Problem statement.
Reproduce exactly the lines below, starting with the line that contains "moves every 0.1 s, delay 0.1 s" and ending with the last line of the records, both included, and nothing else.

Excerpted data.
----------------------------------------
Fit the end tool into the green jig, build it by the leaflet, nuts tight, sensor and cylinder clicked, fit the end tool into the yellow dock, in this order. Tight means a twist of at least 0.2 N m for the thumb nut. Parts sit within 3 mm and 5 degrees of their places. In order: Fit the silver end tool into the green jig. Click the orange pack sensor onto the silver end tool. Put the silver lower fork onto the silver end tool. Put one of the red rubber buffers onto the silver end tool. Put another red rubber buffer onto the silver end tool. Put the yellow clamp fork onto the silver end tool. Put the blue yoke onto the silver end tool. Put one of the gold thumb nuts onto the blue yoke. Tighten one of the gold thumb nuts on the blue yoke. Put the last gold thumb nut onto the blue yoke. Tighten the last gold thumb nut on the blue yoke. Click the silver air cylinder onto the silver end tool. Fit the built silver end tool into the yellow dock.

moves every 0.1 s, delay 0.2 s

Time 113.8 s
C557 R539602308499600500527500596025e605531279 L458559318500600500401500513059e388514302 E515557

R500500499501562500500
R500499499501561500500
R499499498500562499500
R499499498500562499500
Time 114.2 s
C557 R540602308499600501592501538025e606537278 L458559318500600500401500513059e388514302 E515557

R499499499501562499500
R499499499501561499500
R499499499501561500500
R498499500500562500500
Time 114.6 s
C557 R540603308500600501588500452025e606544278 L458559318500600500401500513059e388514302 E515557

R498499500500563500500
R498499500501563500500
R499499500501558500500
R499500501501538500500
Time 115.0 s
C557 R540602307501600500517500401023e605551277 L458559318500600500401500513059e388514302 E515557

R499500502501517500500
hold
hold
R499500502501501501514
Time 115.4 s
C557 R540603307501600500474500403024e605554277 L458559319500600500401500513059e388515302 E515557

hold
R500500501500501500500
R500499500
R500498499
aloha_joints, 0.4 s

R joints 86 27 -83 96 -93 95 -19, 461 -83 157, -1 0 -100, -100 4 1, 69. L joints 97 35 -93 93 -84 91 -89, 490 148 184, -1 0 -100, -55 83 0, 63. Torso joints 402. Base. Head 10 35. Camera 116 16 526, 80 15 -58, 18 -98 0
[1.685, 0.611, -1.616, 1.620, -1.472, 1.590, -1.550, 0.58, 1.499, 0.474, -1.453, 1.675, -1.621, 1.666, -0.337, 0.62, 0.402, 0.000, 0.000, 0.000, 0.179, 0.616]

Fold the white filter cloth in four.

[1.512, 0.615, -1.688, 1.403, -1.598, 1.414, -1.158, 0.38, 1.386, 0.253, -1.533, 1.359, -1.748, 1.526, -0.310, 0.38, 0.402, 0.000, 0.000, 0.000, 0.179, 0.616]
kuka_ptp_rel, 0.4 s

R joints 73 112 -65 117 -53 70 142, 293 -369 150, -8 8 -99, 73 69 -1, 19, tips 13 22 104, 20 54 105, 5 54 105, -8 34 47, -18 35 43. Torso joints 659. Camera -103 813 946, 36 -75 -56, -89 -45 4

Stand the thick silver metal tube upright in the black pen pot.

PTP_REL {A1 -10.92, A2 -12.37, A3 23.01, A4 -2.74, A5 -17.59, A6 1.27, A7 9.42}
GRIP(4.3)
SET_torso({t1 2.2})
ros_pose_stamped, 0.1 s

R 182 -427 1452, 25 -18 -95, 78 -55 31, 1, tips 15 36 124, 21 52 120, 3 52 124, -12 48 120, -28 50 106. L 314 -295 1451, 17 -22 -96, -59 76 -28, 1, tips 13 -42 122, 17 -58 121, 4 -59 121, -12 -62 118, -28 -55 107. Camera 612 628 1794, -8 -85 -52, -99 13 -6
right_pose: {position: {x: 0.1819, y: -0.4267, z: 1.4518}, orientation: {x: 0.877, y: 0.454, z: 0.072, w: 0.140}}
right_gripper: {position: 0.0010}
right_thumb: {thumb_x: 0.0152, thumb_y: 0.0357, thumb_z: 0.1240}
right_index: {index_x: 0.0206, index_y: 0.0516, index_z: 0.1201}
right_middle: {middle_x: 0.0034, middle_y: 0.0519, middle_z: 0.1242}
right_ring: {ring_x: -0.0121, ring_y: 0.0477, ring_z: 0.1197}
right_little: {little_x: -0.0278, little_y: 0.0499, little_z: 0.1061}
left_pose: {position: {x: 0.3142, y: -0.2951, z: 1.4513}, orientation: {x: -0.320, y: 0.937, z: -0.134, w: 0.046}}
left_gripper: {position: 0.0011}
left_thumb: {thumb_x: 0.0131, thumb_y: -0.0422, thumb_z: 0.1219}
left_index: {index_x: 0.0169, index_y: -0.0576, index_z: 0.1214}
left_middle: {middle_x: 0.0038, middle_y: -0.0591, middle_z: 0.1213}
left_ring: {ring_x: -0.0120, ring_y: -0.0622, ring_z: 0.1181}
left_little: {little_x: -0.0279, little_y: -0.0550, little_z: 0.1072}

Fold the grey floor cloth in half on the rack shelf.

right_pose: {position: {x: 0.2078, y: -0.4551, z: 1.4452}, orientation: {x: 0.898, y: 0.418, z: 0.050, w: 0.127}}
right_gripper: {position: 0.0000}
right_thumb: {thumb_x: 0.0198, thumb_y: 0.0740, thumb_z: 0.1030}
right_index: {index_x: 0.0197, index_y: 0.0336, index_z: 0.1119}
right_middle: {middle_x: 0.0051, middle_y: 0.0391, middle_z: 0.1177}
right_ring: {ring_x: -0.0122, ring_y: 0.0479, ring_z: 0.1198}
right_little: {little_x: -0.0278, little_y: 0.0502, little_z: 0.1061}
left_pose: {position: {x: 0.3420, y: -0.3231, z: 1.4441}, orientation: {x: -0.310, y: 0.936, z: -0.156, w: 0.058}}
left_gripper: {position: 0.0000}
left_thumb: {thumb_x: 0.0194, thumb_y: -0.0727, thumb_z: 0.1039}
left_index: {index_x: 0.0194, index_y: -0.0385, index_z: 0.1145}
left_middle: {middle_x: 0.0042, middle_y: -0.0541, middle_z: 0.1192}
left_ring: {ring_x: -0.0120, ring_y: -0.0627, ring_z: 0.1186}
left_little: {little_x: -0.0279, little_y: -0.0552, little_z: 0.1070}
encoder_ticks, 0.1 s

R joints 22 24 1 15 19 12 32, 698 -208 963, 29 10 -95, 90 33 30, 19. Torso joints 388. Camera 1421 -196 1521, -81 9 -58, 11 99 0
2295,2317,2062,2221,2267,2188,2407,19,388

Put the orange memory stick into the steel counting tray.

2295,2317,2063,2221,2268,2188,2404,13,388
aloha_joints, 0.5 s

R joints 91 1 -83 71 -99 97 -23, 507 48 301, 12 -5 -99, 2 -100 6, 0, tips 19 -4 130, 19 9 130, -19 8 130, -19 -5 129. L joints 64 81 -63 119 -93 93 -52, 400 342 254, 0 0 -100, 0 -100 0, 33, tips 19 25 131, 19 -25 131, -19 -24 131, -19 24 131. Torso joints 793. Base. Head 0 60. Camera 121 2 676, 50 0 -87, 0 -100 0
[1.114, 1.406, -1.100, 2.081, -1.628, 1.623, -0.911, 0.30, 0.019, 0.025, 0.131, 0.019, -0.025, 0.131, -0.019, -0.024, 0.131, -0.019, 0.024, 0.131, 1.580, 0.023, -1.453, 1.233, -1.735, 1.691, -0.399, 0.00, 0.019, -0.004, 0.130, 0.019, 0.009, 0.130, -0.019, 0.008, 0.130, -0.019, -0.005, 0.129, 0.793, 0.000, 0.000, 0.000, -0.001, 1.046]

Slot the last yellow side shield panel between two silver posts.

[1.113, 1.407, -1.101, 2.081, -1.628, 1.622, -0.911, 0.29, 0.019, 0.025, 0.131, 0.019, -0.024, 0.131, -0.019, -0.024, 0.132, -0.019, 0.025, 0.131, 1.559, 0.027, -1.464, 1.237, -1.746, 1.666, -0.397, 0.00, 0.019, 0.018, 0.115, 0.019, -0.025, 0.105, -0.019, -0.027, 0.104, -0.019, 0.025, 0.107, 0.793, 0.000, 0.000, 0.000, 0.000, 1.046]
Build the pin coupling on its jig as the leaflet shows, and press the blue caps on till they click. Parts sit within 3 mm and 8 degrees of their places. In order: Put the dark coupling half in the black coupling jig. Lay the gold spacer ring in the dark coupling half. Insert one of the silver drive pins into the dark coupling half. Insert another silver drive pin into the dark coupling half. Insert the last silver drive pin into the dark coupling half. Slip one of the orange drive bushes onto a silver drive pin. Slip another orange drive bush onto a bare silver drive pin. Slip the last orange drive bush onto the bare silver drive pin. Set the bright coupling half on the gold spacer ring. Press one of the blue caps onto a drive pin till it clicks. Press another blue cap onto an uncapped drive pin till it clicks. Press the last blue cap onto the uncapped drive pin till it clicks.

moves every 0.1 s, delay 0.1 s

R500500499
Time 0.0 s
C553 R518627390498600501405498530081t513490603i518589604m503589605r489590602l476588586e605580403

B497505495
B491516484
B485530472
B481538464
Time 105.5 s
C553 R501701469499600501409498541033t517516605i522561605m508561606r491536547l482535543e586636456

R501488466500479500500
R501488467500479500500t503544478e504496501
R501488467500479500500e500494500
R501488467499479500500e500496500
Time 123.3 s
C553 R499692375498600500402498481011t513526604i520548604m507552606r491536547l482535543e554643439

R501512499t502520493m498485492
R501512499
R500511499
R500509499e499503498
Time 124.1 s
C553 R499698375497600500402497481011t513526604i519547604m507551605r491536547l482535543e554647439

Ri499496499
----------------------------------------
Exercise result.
moves every 0.1 s, delay 0.1 s

R500500499
Time 0.0 s
C553 R518627390498600501405498530081t513490603i518589604m503589605r489590602l476588586e605580403

B497505495
B491516484
B485530472
B481538464
Time 105.5 s
C553 R501701469499600501409498541033t517516605i522561605m508561606r491536547l482535543e586636456

R501488466500479500500
R501488467500479500500t503544478e504496501
R501488467500479500500e500494500
R501488467499479500500e500496500
Time 123.3 s
C553 R499692375498600500402498481011t513526604i520548604m507552606r491536547l482535543e554643439

R501512499t502520493m498485492
R501512499
R500511499
R500509499e499503498
Time 124.1 s
C553 R499698375497600500402497481011t513526604i519547604m507551605r491536547l482535543e554647439

Ri499496499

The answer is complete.